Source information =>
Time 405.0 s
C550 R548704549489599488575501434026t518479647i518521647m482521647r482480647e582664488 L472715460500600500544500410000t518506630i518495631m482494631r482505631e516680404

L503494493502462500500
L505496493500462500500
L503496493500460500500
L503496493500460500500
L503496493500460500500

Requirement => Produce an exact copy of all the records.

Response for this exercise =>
Time 405.0 s
C550 R548704549489599488575501434026t518479647i518521647m482521647r482480647e582664488 L472715460500600500544500410000t518506630i518495631m482494631r482505631e516680404

L503494493502462500500
L505496493500462500500
L503496493500460500500
L503496493500460500500
L503496493500460500500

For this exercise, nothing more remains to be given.